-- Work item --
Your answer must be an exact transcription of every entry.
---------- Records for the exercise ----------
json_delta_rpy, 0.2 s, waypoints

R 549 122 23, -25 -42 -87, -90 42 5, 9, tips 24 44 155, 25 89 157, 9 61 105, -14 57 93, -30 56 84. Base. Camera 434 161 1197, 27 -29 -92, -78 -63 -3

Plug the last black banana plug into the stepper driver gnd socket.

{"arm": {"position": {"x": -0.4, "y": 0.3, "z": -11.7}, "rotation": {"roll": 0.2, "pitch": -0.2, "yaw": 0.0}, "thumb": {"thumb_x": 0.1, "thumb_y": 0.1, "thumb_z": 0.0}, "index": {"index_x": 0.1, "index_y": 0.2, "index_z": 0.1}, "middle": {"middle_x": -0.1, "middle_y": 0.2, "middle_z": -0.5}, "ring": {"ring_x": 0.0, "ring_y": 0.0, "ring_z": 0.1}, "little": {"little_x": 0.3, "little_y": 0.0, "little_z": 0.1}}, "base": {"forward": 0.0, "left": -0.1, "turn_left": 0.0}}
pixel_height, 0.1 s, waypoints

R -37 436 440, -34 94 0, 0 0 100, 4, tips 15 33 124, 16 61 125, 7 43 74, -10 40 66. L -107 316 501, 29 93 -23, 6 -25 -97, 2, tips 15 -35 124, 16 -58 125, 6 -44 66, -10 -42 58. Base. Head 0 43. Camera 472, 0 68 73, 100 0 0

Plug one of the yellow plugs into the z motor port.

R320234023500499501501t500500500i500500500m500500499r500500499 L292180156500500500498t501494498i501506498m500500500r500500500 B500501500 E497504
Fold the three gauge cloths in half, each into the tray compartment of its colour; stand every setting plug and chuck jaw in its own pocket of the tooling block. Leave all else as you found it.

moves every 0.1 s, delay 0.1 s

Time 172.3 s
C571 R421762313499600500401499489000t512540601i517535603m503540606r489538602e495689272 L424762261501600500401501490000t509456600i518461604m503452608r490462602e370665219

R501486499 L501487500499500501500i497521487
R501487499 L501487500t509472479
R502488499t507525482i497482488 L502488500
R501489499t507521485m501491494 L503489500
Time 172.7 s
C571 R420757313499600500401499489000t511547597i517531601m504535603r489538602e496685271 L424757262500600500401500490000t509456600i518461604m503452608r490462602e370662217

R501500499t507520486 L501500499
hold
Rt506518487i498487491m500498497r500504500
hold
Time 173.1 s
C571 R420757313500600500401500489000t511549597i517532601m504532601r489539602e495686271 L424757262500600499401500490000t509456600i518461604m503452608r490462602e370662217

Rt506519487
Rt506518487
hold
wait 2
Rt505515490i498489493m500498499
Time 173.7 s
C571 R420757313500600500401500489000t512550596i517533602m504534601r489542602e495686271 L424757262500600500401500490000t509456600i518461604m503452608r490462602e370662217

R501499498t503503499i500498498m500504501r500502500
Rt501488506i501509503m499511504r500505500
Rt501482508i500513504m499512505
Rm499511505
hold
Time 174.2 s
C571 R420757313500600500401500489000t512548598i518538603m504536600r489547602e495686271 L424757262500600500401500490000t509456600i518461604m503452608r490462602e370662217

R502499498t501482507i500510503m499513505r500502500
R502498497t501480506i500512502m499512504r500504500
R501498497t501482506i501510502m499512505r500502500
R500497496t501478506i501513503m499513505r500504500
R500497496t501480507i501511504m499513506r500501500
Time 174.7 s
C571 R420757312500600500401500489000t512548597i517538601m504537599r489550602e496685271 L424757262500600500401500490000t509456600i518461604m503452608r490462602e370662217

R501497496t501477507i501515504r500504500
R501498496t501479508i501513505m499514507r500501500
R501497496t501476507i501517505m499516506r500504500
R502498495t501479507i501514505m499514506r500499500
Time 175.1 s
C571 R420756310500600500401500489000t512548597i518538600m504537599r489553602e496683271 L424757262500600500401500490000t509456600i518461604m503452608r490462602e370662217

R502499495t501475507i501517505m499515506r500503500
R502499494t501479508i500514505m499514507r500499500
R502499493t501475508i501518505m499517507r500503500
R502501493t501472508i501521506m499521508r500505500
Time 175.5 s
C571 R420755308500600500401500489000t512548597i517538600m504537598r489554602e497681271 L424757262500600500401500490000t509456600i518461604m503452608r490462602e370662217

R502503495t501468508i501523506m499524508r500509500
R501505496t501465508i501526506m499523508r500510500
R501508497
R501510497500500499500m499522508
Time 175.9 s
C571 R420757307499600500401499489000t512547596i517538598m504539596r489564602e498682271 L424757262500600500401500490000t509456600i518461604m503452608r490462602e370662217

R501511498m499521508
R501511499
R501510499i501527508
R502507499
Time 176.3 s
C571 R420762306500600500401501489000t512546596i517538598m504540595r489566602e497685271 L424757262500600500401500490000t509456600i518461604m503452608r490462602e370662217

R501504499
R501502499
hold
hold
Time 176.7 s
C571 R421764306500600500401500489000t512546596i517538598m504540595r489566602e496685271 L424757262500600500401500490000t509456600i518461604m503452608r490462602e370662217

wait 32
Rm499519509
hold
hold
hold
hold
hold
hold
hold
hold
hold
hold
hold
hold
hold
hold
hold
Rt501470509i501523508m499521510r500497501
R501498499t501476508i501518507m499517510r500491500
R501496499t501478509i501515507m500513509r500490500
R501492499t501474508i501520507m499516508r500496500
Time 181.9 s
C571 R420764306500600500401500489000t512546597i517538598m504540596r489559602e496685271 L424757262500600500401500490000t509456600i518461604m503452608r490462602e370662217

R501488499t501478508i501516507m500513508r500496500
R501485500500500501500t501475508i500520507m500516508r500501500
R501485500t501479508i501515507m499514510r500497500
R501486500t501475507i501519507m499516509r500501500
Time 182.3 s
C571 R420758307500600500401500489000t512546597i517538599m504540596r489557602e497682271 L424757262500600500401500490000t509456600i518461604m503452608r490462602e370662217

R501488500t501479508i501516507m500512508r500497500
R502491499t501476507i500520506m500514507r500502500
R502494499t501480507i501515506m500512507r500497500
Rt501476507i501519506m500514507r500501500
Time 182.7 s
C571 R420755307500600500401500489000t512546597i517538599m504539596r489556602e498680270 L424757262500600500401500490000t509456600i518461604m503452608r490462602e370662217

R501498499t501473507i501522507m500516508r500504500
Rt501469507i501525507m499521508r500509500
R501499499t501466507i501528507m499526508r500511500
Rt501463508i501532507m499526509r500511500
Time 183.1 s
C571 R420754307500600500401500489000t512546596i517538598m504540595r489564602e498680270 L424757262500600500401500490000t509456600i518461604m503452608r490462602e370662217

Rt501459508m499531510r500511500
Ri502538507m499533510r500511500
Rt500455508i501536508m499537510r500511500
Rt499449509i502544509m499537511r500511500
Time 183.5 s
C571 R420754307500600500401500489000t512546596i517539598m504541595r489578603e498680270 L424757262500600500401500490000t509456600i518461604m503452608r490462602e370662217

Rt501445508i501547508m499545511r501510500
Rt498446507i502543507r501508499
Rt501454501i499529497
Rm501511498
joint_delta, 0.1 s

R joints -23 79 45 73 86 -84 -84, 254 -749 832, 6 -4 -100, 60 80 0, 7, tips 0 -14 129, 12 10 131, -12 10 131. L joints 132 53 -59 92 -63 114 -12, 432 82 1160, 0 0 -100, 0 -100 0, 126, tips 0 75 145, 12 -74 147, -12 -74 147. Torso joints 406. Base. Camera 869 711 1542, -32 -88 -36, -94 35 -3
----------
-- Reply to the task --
json_delta_rpy, 0.2 s, waypoints

R 549 122 23, -25 -42 -87, -90 42 5, 9, tips 24 44 155, 25 89 157, 9 61 105, -14 57 93, -30 56 84. Base. Camera 434 161 1197, 27 -29 -92, -78 -63 -3

Plug the last black banana plug into the stepper driver gnd socket.

{"arm": {"position": {"x": -0.4, "y": 0.3, "z": -11.7}, "rotation": {"roll": 0.2, "pitch": -0.2, "yaw": 0.0}, "thumb": {"thumb_x": 0.1, "thumb_y": 0.1, "thumb_z": 0.0}, "index": {"index_x": 0.1, "index_y": 0.2, "index_z": 0.1}, "middle": {"middle_x": -0.1, "middle_y": 0.2, "middle_z": -0.5}, "ring": {"ring_x": 0.0, "ring_y": 0.0, "ring_z": 0.1}, "little": {"little_x": 0.3, "little_y": 0.0, "little_z": 0.1}}, "base": {"forward": 0.0, "left": -0.1, "turn_left": 0.0}}
pixel_height, 0.1 s, waypoints

R -37 436 440, -34 94 0, 0 0 100, 4, tips 15 33 124, 16 61 125, 7 43 74, -10 40 66. L -107 316 501, 29 93 -23, 6 -25 -97, 2, tips 15 -35 124, 16 -58 125, 6 -44 66, -10 -42 58. Base. Head 0 43. Camera 472, 0 68 73, 100 0 0

Plug one of the yellow plugs into the z motor port.

R320234023500499501501t500500500i500500500m500500499r500500499 L292180156500500500498t501494498i501506498m500500500r500500500 B500501500 E497504
Fold the three gauge cloths in half, each into the tray compartment of its colour; stand every setting plug and chuck jaw in its own pocket of the tooling block. Leave all else as you found it.

moves every 0.1 s, delay 0.1 s

Time 172.3 s
C571 R421762313499600500401499489000t512540601i517535603m503540606r489538602e495689272 L424762261501600500401501490000t509456600i518461604m503452608r490462602e370665219

R501486499 L501487500499500501500i497521487
R501487499 L501487500t509472479
R502488499t507525482i497482488 L502488500
R501489499t507521485m501491494 L503489500
Time 172.7 s
C571 R420757313499600500401499489000t511547597i517531601m504535603r489538602e496685271 L424757262500600500401500490000t509456600i518461604m503452608r490462602e370662217

R501500499t507520486 L501500499
hold
Rt506518487i498487491m500498497r500504500
hold
Time 173.1 s
C571 R420757313500600500401500489000t511549597i517532601m504532601r489539602e495686271 L424757262500600499401500490000t509456600i518461604m503452608r490462602e370662217

Rt506519487
Rt506518487
hold
wait 2
Rt505515490i498489493m500498499
Time 173.7 s
C571 R420757313500600500401500489000t512550596i517533602m504534601r489542602e495686271 L424757262500600500401500490000t509456600i518461604m503452608r490462602e370662217

R501499498t503503499i500498498m500504501r500502500
Rt501488506i501509503m499511504r500505500
Rt501482508i500513504m499512505
Rm499511505
hold
Time 174.2 s
C571 R420757313500600500401500489000t512548598i518538603m504536600r489547602e495686271 L424757262500600500401500490000t509456600i518461604m503452608r490462602e370662217

R502499498t501482507i500510503m499513505r500502500
R502498497t501480506i500512502m499512504r500504500
R501498497t501482506i501510502m499512505r500502500
R500497496t501478506i501513503m499513505r500504500
R500497496t501480507i501511504m499513506r500501500
Time 174.7 s
C571 R420757312500600500401500489000t512548597i517538601m504537599r489550602e496685271 L424757262500600500401500490000t509456600i518461604m503452608r490462602e370662217

R501497496t501477507i501515504r500504500
R501498496t501479508i501513505m499514507r500501500
R501497496t501476507i501517505m499516506r500504500
R502498495t501479507i501514505m499514506r500499500
Time 175.1 s
C571 R420756310500600500401500489000t512548597i518538600m504537599r489553602e496683271 L424757262500600500401500490000t509456600i518461604m503452608r490462602e370662217

R502499495t501475507i501517505m499515506r500503500
R502499494t501479508i500514505m499514507r500499500
R502499493t501475508i501518505m499517507r500503500
R502501493t501472508i501521506m499521508r500505500
Time 175.5 s
C571 R420755308500600500401500489000t512548597i517538600m504537598r489554602e497681271 L424757262500600500401500490000t509456600i518461604m503452608r490462602e370662217

R502503495t501468508i501523506m499524508r500509500
R501505496t501465508i501526506m499523508r500510500
R501508497
R501510497500500499500m499522508
Time 175.9 s
C571 R420757307499600500401499489000t512547596i517538598m504539596r489564602e498682271 L424757262500600500401500490000t509456600i518461604m503452608r490462602e370662217

R501511498m499521508
R501511499
R501510499i501527508
R502507499
Time 176.3 s
C571 R420762306500600500401501489000t512546596i517538598m504540595r489566602e497685271 L424757262500600500401500490000t509456600i518461604m503452608r490462602e370662217

R501504499
R501502499
hold
hold
Time 176.7 s
C571 R421764306500600500401500489000t512546596i517538598m504540595r489566602e496685271 L424757262500600500401500490000t509456600i518461604m503452608r490462602e370662217

wait 32
Rm499519509
hold
hold
hold
hold
hold
hold
hold
hold
hold
hold
hold
hold
hold
hold
hold
Rt501470509i501523508m499521510r500497501
R501498499t501476508i501518507m499517510r500491500
R501496499t501478509i501515507m500513509r500490500
R501492499t501474508i501520507m499516508r500496500
Time 181.9 s
C571 R420764306500600500401500489000t512546597i517538598m504540596r489559602e496685271 L424757262500600500401500490000t509456600i518461604m503452608r490462602e370662217

R501488499t501478508i501516507m500513508r500496500
R501485500500500501500t501475508i500520507m500516508r500501500
R501485500t501479508i501515507m499514510r500497500
R501486500t501475507i501519507m499516509r500501500
Time 182.3 s
C571 R420758307500600500401500489000t512546597i517538599m504540596r489557602e497682271 L424757262500600500401500490000t509456600i518461604m503452608r490462602e370662217

R501488500t501479508i501516507m500512508r500497500
R502491499t501476507i500520506m500514507r500502500
R502494499t501480507i501515506m500512507r500497500
Rt501476507i501519506m500514507r500501500
Time 182.7 s
C571 R420755307500600500401500489000t512546597i517538599m504539596r489556602e498680270 L424757262500600500401500490000t509456600i518461604m503452608r490462602e370662217

R501498499t501473507i501522507m500516508r500504500
Rt501469507i501525507m499521508r500509500
R501499499t501466507i501528507m499526508r500511500
Rt501463508i501532507m499526509r500511500
Time 183.1 s
C571 R420754307500600500401500489000t512546596i517538598m504540595r489564602e498680270 L424757262500600500401500490000t509456600i518461604m503452608r490462602e370662217

Rt501459508m499531510r500511500
Ri502538507m499533510r500511500
Rt500455508i501536508m499537510r500511500
Rt499449509i502544509m499537511r500511500
Time 183.5 s
C571 R420754307500600500401500489000t512546596i517539598m504541595r489578603e498680270 L424757262500600500401500490000t509456600i518461604m503452608r490462602e370662217

Rt501445508i501547508m499545511r501510500
Rt498446507i502543507r501508499
Rt501454501i499529497
Rm501511498
joint_delta, 0.1 s

R joints -23 79 45 73 86 -84 -84, 254 -749 832, 6 -4 -100, 60 80 0, 7, tips 0 -14 129, 12 10 131, -12 10 131. L joints 132 53 -59 92 -63 114 -12, 432 82 1160, 0 0 -100, 0 -100 0, 126, tips 0 75 145, 12 -74 147, -12 -74 147. Torso joints 406. Base. Camera 869 711 1542, -32 -88 -36, -94 35 -3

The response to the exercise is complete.